Tribun Wiki
Kontroversi UU KPK, Jokowi Didesak Keluarkan Perppu, Apa Itu Perppu? Ini Arti dan Fungsinya
Materi muatan Peraturan Pemerintah Pengganti Undang-Undang adalah sama dengan materi muatan Undang-Undang.
Penulis: Desi Triana Aswan | Editor: Ina Maharani
TRIBUN-TIMUR.COM, MAKASSAR- Undang-undang Komisi Pemberantasan Korupsi (KPK) menuai pro dan kontra.
Revisi UU KPK menjadi salah satu tuntutan mahasiswa yang beberapa hari terakhir ini turun kejalan.
Mahasiswa pun menuntut Presiden Rebuplik Indonesia (RI) Jokowi untuk segera mengeluarkan Peraturan Pemerintah Pengganti Undang-undang (Perpu).
Bahkan terdengar kabar, rencana penerbitan Peraturan Pemerintah Pengganti Undang-undang (Perpu) terkait pembatalan Undang-undang Revisi Undang-undang Komisi Pemberantasan Korupsi (KPK) akan diterbitkan.
Namun, muncul hasil survei mengenai hal itu.
Dilansir dari Tribun Kaltim, Lembaga Survei Indonesia (LSI) menyebutkan, dari hasil survei menyebutkan sebanyak 76,3 persen publik mendukung Presiden Joko Widodo menerbitkan perpu.
"Seperti SP3 (surat perintah penghentian penyidikan), dalam UU KPK diatur dua tahun tidak selesai kasus langsung SP3," ujar Direktur LSI Djayadi Hanan, di Jakarta, Minggu (6/10/2019).
Menurutnya, kasus korupsi seringkali melibatkan faktor politik dan ekonomi yang rumit.
"Karena rumit ada banyak kasus yang tidak bisa diselesaikan dalam dua tahun. Tapi dalam revisi yang baru, lewat dua tahun langsung SP3," ujarnya.
Pasal itu bisa digunakan tersangka kasus korupsi untuk mengulur-ulur waktu. "Publik mengetahui model pelemahan dalam UU KPK," kata Djayadi.
Publik, kata Djayadi, menginginkan agar Presiden Joko Widodo menerbitkan Perpu untuk membatalkan undang-undang hasil revisi yang dianggap akan melemahkan lembaga antirasuah tersebut.

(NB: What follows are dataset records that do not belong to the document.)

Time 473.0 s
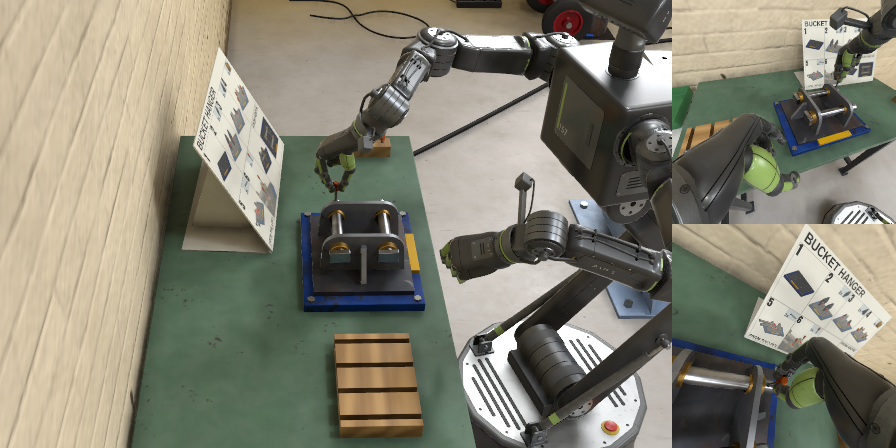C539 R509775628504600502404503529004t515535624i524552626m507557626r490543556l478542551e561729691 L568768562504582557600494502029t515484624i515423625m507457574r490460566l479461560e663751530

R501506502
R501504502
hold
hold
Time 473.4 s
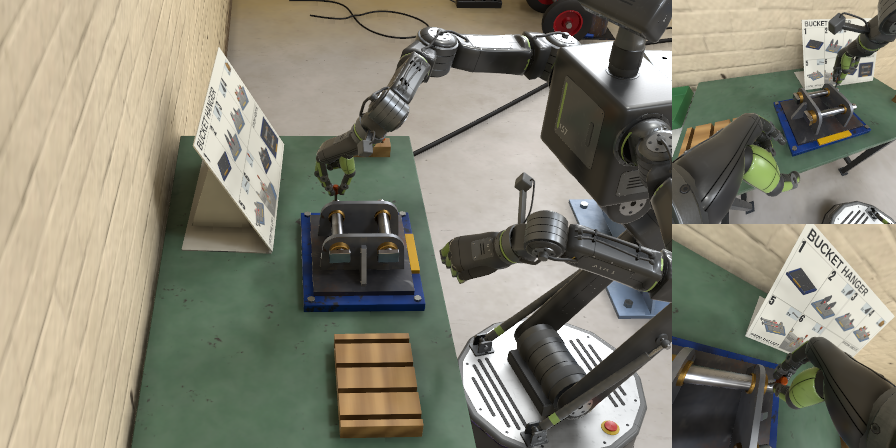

Dari responden yang sama, LSI juga mendapat data sebanyak 70,9 persen publik percaya Undang-undang KPK hasil revisi merupakan tindakan pelemahan.
Publik yang meyakini undang-undang tersebut merupakan bentuk dari penguatan hanya berjumlah 18 persen saja, sedang 1,1 persen lainnya menjawab tidak tahu atau tidak menjawab.
LSI menyebut 60,7 persen responden mendukung demonstrasi mahasiswa menentang UU KPK, sementara, yang menolak hanya 5,9 persen. LSI mendapatkan indeks tersebut dari kegiatan survei telepon nasional yang digelar pada 4-5 Oktober 2019, jumlah responden mencapai 17.425 orang.
Tujuan survei yakni melihat sikap publik terhadap kontoversi UU KPK dan penilaian masyarakat terhadap aksi demonstrasi hang digelar mahasiswa.